The dictum has gradually attained respectability. Subsidies are all right if they promote foreign interests; they are otherwise if they promote a domestic cause. Lowering excise duties on oil and natural gas is resisted by the authorities because such a reduction will offer relief to domestic consumers. This, according to the authorities, is impermissible; domestic consumers are not foreigners.

Come to think of it, the country?s taxation policy, already incorrigibly pro-rich, has gradually undergone a comprador tilt as well. This is only natural, since taxes and subsidies are aspects of the same phenomenon: a tax is a negative subsidy, a subsidy is negative taxation. Since 1991, while direct taxes have been continuously lowered for companies, including foreign companies and upper income groups, indirect taxes have been raised. Lowering direct taxes is equivalent to offering subsidies to affluent citizens and foreigners. On the other hand, a stiffening of indirect taxes, the incidence of which falls mostly on the relatively poor, is akin to lowering subsidies for the poor.

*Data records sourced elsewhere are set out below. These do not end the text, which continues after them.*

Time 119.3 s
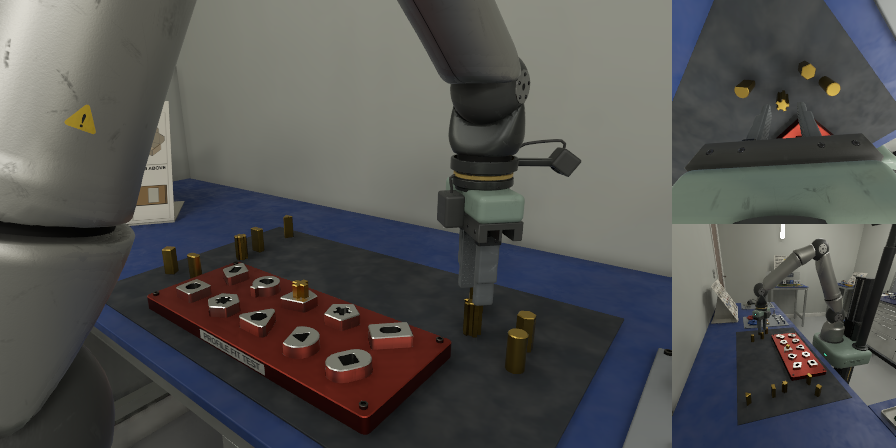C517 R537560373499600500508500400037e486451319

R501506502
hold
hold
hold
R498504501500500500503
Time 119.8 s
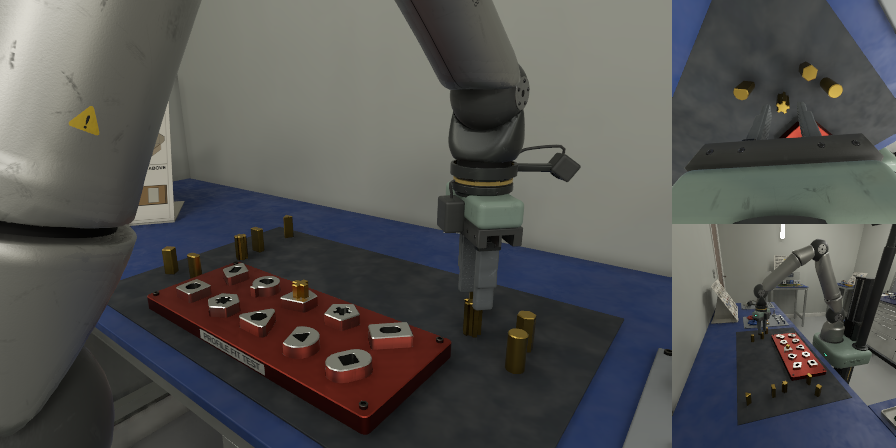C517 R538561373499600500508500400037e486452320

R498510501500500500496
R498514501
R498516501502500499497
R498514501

Indian economic policy has therefore evolved into a compound of two principal objectives: first, promoting the interests of foreigners against those of the native crowd, and second, furthering the interests of the rich by putting an increasing squeeze on the poor. This is economics made easy, and is being religiously put into practice by the craftsmen at work in New Delhi.

Examples of how far the government has proceeded in the pursuit of these twin goal are indeed galore. Consider, for instance, the Central Electricity Act 2003. Subsidy, the act echoes, is sin; cross-subsidy is equally so. The state electricity boards have been enjoined by the act not to charge affluent consumers at rates higher than costs and use the proceeds of such higher charges to offer lower rates to poorer consumers. Cross-subsidy of this nature is supposed to be bad economics. The act, passed last year, has the vociferous support of the government of India and its various institutions, including the Planning Commission.

Nobody seemingly bothers to consider that abolition of the principle of cross-subsidy is really a wholesale repudiation of the structure of progressive taxation, the centrepiece of public finance in the Western world since the middle of the 19th century. According to the doctrine of progressive taxation, the rich have the ability to bear a higher rate of taxation compared to the poor, and therefore deserve to be taxed at a higher rate. Receipts from tax-payers in upper-income ranges, taxed at higher rates, have, over the past 150 years, provided the funds in country after country for essential social services specifically aimed at ameliorating the conditions of the poorer classes. The Central Electricity Act 2003 and its proponents have gone on record defying this basic canon of public finance. And we are supposed to accept all this in the name of economic reforms.